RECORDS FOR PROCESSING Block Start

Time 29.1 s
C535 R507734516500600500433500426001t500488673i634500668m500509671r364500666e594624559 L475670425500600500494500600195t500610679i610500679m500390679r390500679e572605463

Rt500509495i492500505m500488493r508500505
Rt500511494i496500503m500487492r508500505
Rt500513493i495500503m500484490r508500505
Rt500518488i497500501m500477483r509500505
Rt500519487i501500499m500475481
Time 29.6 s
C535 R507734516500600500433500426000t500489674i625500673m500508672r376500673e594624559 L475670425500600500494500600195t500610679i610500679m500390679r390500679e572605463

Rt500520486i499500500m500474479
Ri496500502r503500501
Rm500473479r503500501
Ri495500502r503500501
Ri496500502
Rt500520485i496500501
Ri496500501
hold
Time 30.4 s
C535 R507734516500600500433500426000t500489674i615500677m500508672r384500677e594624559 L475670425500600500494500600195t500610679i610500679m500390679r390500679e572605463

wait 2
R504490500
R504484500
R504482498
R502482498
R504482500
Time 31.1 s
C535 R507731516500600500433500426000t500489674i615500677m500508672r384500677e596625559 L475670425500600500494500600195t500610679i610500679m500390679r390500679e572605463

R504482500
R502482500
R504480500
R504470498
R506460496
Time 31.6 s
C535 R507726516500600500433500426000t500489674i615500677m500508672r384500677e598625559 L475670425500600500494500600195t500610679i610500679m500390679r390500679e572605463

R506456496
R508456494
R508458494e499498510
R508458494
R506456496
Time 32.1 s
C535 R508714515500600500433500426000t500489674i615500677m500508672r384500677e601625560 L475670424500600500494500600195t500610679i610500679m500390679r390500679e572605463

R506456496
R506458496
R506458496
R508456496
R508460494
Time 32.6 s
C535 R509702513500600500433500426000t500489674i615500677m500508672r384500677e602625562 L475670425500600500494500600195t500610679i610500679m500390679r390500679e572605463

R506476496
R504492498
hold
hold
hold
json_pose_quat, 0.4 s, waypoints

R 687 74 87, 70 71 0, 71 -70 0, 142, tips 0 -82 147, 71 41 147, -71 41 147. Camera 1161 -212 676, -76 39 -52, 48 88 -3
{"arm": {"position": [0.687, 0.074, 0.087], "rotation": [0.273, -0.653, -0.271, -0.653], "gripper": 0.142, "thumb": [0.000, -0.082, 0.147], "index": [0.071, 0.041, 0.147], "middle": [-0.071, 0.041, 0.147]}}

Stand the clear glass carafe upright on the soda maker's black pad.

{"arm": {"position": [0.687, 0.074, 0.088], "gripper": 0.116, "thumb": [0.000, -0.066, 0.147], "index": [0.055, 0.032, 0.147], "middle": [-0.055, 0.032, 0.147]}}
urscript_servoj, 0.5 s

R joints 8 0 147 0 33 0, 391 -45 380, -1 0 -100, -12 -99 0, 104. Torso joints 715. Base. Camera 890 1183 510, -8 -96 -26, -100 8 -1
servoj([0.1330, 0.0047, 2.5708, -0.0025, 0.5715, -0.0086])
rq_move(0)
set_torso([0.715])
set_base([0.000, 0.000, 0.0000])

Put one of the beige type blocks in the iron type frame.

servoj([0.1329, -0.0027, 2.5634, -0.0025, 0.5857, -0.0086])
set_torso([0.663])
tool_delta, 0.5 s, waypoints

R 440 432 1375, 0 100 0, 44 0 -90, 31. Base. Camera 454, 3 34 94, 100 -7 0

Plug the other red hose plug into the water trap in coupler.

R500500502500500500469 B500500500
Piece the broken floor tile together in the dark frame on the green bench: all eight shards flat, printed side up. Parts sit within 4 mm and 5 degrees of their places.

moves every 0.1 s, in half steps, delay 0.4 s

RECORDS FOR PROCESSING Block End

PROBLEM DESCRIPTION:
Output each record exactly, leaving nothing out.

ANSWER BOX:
Time 29.1 s
C535 R507734516500600500433500426001t500488673i634500668m500509671r364500666e594624559 L475670425500600500494500600195t500610679i610500679m500390679r390500679e572605463

Rt500509495i492500505m500488493r508500505
Rt500511494i496500503m500487492r508500505
Rt500513493i495500503m500484490r508500505
Rt500518488i497500501m500477483r509500505
Rt500519487i501500499m500475481
Time 29.6 s
C535 R507734516500600500433500426000t500489674i625500673m500508672r376500673e594624559 L475670425500600500494500600195t500610679i610500679m500390679r390500679e572605463

Rt500520486i499500500m500474479
Ri496500502r503500501
Rm500473479r503500501
Ri495500502r503500501
Ri496500502
Rt500520485i496500501
Ri496500501
hold
Time 30.4 s
C535 R507734516500600500433500426000t500489674i615500677m500508672r384500677e594624559 L475670425500600500494500600195t500610679i610500679m500390679r390500679e572605463

wait 2
R504490500
R504484500
R504482498
R502482498
R504482500
Time 31.1 s
C535 R507731516500600500433500426000t500489674i615500677m500508672r384500677e596625559 L475670425500600500494500600195t500610679i610500679m500390679r390500679e572605463

R504482500
R502482500
R504480500
R504470498
R506460496
Time 31.6 s
C535 R507726516500600500433500426000t500489674i615500677m500508672r384500677e598625559 L475670425500600500494500600195t500610679i610500679m500390679r390500679e572605463

R506456496
R508456494
R508458494e499498510
R508458494
R506456496
Time 32.1 s
C535 R508714515500600500433500426000t500489674i615500677m500508672r384500677e601625560 L475670424500600500494500600195t500610679i610500679m500390679r390500679e572605463

R506456496
R506458496
R506458496
R508456496
R508460494
Time 32.6 s
C535 R509702513500600500433500426000t500489674i615500677m500508672r384500677e602625562 L475670425500600500494500600195t500610679i610500679m500390679r390500679e572605463

R506476496
R504492498
hold
hold
hold
json_pose_quat, 0.4 s, waypoints

R 687 74 87, 70 71 0, 71 -70 0, 142, tips 0 -82 147, 71 41 147, -71 41 147. Camera 1161 -212 676, -76 39 -52, 48 88 -3
{"arm": {"position": [0.687, 0.074, 0.087], "rotation": [0.273, -0.653, -0.271, -0.653], "gripper": 0.142, "thumb": [0.000, -0.082, 0.147], "index": [0.071, 0.041, 0.147], "middle": [-0.071, 0.041, 0.147]}}

Stand the clear glass carafe upright on the soda maker's black pad.

{"arm": {"position": [0.687, 0.074, 0.088], "gripper": 0.116, "thumb": [0.000, -0.066, 0.147], "index": [0.055, 0.032, 0.147], "middle": [-0.055, 0.032, 0.147]}}
urscript_servoj, 0.5 s

R joints 8 0 147 0 33 0, 391 -45 380, -1 0 -100, -12 -99 0, 104. Torso joints 715. Base. Camera 890 1183 510, -8 -96 -26, -100 8 -1
servoj([0.1330, 0.0047, 2.5708, -0.0025, 0.5715, -0.0086])
rq_move(0)
set_torso([0.715])
set_base([0.000, 0.000, 0.0000])

Put one of the beige type blocks in the iron type frame.

servoj([0.1329, -0.0027, 2.5634, -0.0025, 0.5857, -0.0086])
set_torso([0.663])
tool_delta, 0.5 s, waypoints

R 440 432 1375, 0 100 0, 44 0 -90, 31. Base. Camera 454, 3 34 94, 100 -7 0

Plug the other red hose plug into the water trap in coupler.

R500500502500500500469 B500500500
Piece the broken floor tile together in the dark frame on the green bench: all eight shards flat, printed side up. Parts sit within 4 mm and 5 degrees of their places.

moves every 0.1 s, in half steps, delay 0.4 s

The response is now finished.